For the past three months, we have maintained that oil prices are not only likely to fall but are more likely to collapse than to decline sedately under OPEC control. Our reasoning has been as follows: Because the OPEC countries have such divergent interests, it is unlikely that they will be able to agree on a production-quota scheme that would be adhered to by any member. While some countries - notably Saudi Arabia, Kuwait, and the Emirates - have tiny populations and enormous oil reserves, others - especially Iran, Nigeria, and Indonesia - have large populations and smaller reserves. When it comes to limiting production and foregoing income, the latter nations believe that the Saudis and the other Gulf Arabs should make most - if not all - the sacrifices in terms of reducing production and foregoing income.

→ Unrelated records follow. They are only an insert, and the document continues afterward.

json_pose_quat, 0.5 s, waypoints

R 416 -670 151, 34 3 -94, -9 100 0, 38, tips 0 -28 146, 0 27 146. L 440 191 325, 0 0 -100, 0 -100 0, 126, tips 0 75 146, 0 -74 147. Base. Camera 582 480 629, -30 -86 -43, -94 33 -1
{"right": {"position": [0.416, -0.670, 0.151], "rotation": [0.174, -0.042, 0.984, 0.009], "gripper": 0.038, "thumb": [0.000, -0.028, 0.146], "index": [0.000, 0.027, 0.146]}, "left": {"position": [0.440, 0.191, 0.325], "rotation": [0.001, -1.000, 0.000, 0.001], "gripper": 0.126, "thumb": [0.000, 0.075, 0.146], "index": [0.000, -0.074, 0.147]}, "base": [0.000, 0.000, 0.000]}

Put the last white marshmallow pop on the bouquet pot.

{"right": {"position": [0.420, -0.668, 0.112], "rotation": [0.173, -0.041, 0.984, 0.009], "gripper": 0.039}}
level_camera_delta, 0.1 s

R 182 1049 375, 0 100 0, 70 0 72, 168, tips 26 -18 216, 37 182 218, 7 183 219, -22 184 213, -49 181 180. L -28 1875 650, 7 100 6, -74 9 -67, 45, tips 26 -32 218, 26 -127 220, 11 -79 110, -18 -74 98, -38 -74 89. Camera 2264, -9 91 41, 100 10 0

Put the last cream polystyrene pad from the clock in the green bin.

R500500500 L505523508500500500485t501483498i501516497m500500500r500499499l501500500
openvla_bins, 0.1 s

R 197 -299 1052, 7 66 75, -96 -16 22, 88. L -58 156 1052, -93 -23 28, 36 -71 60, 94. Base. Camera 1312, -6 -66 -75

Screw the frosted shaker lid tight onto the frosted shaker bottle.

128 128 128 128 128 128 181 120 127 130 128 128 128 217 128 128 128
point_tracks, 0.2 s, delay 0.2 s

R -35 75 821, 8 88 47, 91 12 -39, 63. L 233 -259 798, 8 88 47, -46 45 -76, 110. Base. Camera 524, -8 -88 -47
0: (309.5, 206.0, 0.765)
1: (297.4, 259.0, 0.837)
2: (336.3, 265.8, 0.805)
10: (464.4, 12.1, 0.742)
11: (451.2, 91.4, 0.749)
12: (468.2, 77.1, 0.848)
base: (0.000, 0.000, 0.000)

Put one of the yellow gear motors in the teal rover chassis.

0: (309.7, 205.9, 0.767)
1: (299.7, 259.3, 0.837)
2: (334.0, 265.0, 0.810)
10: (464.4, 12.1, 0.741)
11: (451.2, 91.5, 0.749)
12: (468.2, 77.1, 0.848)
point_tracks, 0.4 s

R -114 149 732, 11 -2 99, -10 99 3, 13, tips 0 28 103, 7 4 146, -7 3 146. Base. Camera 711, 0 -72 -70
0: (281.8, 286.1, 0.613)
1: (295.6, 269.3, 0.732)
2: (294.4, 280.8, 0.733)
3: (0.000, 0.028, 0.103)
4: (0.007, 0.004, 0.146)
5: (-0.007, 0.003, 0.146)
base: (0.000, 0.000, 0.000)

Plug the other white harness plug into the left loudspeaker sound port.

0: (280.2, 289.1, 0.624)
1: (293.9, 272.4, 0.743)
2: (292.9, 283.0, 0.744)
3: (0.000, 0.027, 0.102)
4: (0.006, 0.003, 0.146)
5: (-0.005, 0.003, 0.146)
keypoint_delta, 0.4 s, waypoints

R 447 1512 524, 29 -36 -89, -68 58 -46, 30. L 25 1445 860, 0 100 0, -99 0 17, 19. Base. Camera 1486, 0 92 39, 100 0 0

-Nakagama & Wallace Inc., New York

Aside from the obvious and immediate troubles of the oil exploration companies, it's hard to find industries that would not, on balance, benefit (from an oil price cut). The biggest winners among manufacturers would be the heaviest users of petroleum as feedstocks for their final products. These include producers of chemicals, plastics, paints, and fertilizers. Among the service industries, transportation - especially airlines and trucking - stand to gain the most. And then there are sectors that stands to benefit because they produce substitutes for less-energy-intensive goods. A case in point would be vinyl siding, the relative price of which should fall and give it an edge over clapboard in terms of market share.